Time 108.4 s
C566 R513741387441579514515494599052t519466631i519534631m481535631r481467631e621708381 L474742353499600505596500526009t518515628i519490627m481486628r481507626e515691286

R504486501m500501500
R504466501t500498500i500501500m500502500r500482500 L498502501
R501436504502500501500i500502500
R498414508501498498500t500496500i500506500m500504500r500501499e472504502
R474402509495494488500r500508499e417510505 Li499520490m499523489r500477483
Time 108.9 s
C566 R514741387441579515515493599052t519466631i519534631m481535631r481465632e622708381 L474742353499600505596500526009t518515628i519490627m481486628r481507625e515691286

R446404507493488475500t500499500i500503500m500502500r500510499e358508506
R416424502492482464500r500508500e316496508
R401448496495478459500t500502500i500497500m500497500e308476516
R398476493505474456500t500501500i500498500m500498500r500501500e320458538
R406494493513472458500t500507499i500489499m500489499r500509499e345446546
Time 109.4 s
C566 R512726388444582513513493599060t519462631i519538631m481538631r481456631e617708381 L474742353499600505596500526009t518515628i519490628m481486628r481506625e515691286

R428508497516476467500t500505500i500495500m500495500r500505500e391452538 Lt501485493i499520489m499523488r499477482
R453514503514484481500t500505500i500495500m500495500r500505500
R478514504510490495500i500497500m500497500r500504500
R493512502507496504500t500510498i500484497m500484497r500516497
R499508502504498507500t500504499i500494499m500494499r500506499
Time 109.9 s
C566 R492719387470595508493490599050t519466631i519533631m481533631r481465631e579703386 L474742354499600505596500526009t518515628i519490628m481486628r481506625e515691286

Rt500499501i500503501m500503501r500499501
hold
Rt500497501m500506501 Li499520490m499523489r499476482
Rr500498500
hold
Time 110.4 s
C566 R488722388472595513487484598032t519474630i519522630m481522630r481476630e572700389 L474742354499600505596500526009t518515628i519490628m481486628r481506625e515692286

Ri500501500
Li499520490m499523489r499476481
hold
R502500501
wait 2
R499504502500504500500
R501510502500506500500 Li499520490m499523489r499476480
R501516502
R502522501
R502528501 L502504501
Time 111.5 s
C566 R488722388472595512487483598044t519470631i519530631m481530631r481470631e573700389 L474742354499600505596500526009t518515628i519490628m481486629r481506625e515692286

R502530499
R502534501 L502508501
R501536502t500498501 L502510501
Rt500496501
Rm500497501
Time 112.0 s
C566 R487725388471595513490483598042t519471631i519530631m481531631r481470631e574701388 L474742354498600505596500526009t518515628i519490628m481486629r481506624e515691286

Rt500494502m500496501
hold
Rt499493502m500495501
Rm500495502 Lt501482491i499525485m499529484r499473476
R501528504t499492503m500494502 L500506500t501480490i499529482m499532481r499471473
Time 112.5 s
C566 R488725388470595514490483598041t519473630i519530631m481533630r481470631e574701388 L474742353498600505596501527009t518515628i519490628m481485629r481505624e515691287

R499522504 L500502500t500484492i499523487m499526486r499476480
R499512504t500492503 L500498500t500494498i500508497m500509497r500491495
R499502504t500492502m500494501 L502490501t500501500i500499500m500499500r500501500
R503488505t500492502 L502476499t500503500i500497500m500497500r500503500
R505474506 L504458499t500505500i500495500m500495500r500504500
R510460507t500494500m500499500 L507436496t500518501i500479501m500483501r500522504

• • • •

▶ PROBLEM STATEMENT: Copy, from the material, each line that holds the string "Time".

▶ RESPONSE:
Time 108.4 s
Time 108.9 s
Time 109.4 s
Time 109.9 s
Time 110.4 s
Time 111.5 s
Time 112.0 s
Time 112.5 s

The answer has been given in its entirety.